Some of Sperry's silkscreen photographs will be shown in an exhibit called I pass by at The Brink Gallery in Missoula for First Friday and through the rest of February. The images have the murky black-and-white style of X-rays or ultra-sounds, but with more mystery. His piece "and let the scenery easily enter my body" could be a mutation from a Rorschach test. Maybe you see a person's head bursting through a winter river. Or a black sun rising over a nuclear holocaust. You could, for instance, see a mask in one corner and down toward the bottom of the canvas, a horned creature walking upright through a forest. That's what I see; Sperry loves to keep the interpretation up for grabs. Other pieces take less guesswork. "the summer headdress," at first glance, evokes the bones of a skeleton but you can soon see it's the liquid-like blur of someone in a striped shirt wearing a headdress, her back to the camera. Sperry tells me the story behind this one: When he and his wife Casey (a photographer with a fashion blog), lived in Oklahoma, they went to a fair and played one of the games where you snare a rubber duck from a tub of water and win a prize. They won the headdress, and Sperry shot a candid photo of Casey wearing it one evening in their house.

The antique glass screens (sometimes mylar) of Sperry's cameras create half-tone dot patterns. It's old newspaper technology, the kind where you can discern the dot patterns up close but, from far away, the optical illusion provides a fully formed photograph.

Once Sperry is ready to reproduce the image on canvas, he mixes his own ink—often blue or different shades that come close to black—and recreates the image through hand-built screens. Even if he didn't blur something in the original photo, here's another chance for him to manipulate the image: streaking the ink or blurring the formerly clear lines alter the picture even more. Sometimes he adds colored ink afterward, or draws into the image.

"Every step plays a roll in producing the final image," he says. "It's only ever my intention to use those choices to tell a better story."

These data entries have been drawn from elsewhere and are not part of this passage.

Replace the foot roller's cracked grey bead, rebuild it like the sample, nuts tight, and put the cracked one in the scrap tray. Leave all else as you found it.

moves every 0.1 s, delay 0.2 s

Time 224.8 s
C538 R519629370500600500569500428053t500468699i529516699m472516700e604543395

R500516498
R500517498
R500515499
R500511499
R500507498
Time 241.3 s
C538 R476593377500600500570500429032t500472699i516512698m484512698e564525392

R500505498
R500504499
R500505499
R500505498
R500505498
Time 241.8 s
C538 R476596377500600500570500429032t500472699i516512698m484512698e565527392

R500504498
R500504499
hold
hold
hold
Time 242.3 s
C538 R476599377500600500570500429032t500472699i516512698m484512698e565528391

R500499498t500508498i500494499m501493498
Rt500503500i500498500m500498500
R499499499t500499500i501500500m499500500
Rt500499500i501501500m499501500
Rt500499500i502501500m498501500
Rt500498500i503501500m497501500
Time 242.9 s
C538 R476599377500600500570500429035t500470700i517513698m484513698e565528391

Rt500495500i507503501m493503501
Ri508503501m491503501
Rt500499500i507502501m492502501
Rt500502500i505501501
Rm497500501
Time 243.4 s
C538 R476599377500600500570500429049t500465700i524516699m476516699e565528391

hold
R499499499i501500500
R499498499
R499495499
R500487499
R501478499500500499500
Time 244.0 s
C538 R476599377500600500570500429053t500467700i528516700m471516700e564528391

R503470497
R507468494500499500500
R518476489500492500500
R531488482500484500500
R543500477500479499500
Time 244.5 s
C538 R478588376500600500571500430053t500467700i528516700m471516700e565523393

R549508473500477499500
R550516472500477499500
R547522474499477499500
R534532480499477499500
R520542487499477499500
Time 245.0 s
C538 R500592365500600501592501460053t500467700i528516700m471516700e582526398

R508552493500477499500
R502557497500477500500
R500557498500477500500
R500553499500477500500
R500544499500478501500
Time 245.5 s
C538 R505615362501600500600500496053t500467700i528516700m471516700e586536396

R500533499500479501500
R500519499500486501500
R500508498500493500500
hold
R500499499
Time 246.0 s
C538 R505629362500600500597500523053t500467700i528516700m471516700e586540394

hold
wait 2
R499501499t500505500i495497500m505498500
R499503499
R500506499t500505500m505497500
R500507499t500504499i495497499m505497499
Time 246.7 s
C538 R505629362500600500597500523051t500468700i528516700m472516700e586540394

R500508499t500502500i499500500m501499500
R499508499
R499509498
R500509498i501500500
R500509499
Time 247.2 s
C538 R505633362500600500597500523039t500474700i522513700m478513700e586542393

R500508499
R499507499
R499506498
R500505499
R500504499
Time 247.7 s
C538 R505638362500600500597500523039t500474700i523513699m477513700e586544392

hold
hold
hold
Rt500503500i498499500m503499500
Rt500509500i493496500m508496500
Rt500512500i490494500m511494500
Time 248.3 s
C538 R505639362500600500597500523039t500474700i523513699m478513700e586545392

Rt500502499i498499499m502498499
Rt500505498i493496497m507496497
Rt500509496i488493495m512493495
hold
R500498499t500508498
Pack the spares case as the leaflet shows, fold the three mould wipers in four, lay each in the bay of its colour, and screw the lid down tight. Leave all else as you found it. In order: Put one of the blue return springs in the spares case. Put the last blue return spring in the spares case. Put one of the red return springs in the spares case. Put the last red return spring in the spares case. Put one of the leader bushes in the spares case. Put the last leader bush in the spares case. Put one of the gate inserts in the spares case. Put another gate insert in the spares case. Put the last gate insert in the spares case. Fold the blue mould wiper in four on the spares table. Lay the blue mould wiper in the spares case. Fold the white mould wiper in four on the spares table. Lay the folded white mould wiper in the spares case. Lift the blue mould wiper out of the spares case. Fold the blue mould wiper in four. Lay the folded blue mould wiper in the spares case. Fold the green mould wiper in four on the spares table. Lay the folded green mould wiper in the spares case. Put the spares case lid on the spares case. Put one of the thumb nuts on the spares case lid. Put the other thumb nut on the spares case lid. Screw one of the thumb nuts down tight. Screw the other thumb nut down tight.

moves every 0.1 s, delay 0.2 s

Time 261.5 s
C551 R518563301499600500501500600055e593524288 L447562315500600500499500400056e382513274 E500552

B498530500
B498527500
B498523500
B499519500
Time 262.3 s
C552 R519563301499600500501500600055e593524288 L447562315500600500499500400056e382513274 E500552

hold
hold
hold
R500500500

Sperry, 25, studied at Harrisburg Community College in Pennsylvania. He's not against digital, he says, but he's happy he was at the program when he was. He was in one of the last classes where film was emphasized. Within three years of his graduation the whole industry changed, he says. "The ratio of tradition versus digital completely reversed."

Artists like old cameras because they add a layer of nostalgia and they aren't always consistent, which leads to some quirky outcomes. Sperry calls his cameras "substandard antique cameras." Most of them use film that's no longer available, so he modifies them to shoot 35 mm. It gives him a closer, hands-on relationship to the inner-workings of his camera—one that some photographers never learn.

"I have a lot of cameras that are literally broken," he says, "or they were already really cheap cameras of their day. People buy them now to put on shelves. I buy them to take pictures. They can be really frustrating but sometimes those ones are the most successful."

Still, Sperry says, he doesn't rely on the camera for the artistry. The camera itself doesn't take weird photographs; it's mostly that Sperry breaks the rules of camera manuals. Don't shoot into the light, manuals say. Sperry points his camera at a streetlight in the night and comes up with images he loves.

"As long as you can create a film plane and expose light to it, you can make an image," he says. "I guess it's somewhat of a romantic notion that making images in this way is more truthful or genuine.  The reality, though, is that I embrace the lies that a camera can tell at almost every step. Any manner of truth is already in the image when it's initially shot, it's only my individual slant that gets added throughout the process." 

I pass by opens at The Brink Gallery Friday, Feb. 3, with a reception from 5 to 8:30 PM. Free.